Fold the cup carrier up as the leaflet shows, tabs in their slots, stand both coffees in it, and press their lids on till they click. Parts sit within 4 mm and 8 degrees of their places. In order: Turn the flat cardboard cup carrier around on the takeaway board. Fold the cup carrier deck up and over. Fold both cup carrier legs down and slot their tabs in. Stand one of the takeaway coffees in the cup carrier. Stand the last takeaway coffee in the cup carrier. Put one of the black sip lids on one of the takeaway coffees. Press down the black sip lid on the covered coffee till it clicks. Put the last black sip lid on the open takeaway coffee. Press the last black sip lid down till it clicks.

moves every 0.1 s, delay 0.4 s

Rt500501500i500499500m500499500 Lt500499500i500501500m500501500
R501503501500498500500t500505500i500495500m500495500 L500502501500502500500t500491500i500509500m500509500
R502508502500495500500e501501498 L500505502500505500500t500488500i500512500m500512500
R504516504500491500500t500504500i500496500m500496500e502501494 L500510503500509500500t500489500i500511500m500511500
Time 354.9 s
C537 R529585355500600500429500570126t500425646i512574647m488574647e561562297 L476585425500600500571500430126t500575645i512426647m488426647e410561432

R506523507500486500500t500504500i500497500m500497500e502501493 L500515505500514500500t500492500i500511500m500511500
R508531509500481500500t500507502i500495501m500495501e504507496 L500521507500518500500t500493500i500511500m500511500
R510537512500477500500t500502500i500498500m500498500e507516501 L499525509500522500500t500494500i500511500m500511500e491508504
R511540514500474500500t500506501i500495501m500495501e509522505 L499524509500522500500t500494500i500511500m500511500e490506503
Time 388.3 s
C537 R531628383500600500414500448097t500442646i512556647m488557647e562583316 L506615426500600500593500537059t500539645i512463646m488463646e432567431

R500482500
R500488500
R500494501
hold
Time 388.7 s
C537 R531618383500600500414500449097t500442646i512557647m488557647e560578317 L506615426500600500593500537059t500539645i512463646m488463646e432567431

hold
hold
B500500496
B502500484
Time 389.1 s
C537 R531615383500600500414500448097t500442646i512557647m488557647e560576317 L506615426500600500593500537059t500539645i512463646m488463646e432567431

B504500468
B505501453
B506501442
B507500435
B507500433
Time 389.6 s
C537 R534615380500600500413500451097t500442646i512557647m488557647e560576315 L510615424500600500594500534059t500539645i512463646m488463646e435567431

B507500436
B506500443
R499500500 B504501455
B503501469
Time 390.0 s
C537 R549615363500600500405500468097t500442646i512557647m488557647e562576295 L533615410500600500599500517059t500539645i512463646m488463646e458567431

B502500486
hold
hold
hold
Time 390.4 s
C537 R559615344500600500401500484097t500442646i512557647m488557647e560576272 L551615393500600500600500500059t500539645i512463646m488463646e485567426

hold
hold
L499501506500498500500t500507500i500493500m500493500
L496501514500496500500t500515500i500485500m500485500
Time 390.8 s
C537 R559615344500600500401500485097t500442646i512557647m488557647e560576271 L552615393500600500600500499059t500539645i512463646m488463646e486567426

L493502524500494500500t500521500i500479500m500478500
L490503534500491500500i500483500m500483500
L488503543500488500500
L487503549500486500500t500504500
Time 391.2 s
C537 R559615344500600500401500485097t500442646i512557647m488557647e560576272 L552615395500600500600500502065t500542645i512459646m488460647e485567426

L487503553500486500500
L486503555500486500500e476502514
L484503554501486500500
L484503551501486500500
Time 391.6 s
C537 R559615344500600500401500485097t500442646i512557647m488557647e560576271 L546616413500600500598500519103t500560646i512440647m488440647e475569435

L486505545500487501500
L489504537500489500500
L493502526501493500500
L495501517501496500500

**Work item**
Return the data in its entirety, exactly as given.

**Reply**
Fold the cup carrier up as the leaflet shows, tabs in their slots, stand both coffees in it, and press their lids on till they click. Parts sit within 4 mm and 8 degrees of their places. In order: Turn the flat cardboard cup carrier around on the takeaway board. Fold the cup carrier deck up and over. Fold both cup carrier legs down and slot their tabs in. Stand one of the takeaway coffees in the cup carrier. Stand the last takeaway coffee in the cup carrier. Put one of the black sip lids on one of the takeaway coffees. Press down the black sip lid on the covered coffee till it clicks. Put the last black sip lid on the open takeaway coffee. Press the last black sip lid down till it clicks.

moves every 0.1 s, delay 0.4 s

Rt500501500i500499500m500499500 Lt500499500i500501500m500501500
R501503501500498500500t500505500i500495500m500495500 L500502501500502500500t500491500i500509500m500509500
R502508502500495500500e501501498 L500505502500505500500t500488500i500512500m500512500
R504516504500491500500t500504500i500496500m500496500e502501494 L500510503500509500500t500489500i500511500m500511500
Time 354.9 s
C537 R529585355500600500429500570126t500425646i512574647m488574647e561562297 L476585425500600500571500430126t500575645i512426647m488426647e410561432

R506523507500486500500t500504500i500497500m500497500e502501493 L500515505500514500500t500492500i500511500m500511500
R508531509500481500500t500507502i500495501m500495501e504507496 L500521507500518500500t500493500i500511500m500511500
R510537512500477500500t500502500i500498500m500498500e507516501 L499525509500522500500t500494500i500511500m500511500e491508504
R511540514500474500500t500506501i500495501m500495501e509522505 L499524509500522500500t500494500i500511500m500511500e490506503
Time 388.3 s
C537 R531628383500600500414500448097t500442646i512556647m488557647e562583316 L506615426500600500593500537059t500539645i512463646m488463646e432567431

R500482500
R500488500
R500494501
hold
Time 388.7 s
C537 R531618383500600500414500449097t500442646i512557647m488557647e560578317 L506615426500600500593500537059t500539645i512463646m488463646e432567431

hold
hold
B500500496
B502500484
Time 389.1 s
C537 R531615383500600500414500448097t500442646i512557647m488557647e560576317 L506615426500600500593500537059t500539645i512463646m488463646e432567431

B504500468
B505501453
B506501442
B507500435
B507500433
Time 389.6 s
C537 R534615380500600500413500451097t500442646i512557647m488557647e560576315 L510615424500600500594500534059t500539645i512463646m488463646e435567431

B507500436
B506500443
R499500500 B504501455
B503501469
Time 390.0 s
C537 R549615363500600500405500468097t500442646i512557647m488557647e562576295 L533615410500600500599500517059t500539645i512463646m488463646e458567431

B502500486
hold
hold
hold
Time 390.4 s
C537 R559615344500600500401500484097t500442646i512557647m488557647e560576272 L551615393500600500600500500059t500539645i512463646m488463646e485567426

hold
hold
L499501506500498500500t500507500i500493500m500493500
L496501514500496500500t500515500i500485500m500485500
Time 390.8 s
C537 R559615344500600500401500485097t500442646i512557647m488557647e560576271 L552615393500600500600500499059t500539645i512463646m488463646e486567426

L493502524500494500500t500521500i500479500m500478500
L490503534500491500500i500483500m500483500
L488503543500488500500
L487503549500486500500t500504500
Time 391.2 s
C537 R559615344500600500401500485097t500442646i512557647m488557647e560576272 L552615395500600500600500502065t500542645i512459646m488460647e485567426

L487503553500486500500
L486503555500486500500e476502514
L484503554501486500500
L484503551501486500500
Time 391.6 s
C537 R559615344500600500401500485097t500442646i512557647m488557647e560576271 L546616413500600500598500519103t500560646i512440647m488440647e475569435

L486505545500487501500
L489504537500489500500
L493502526501493500500
L495501517501496500500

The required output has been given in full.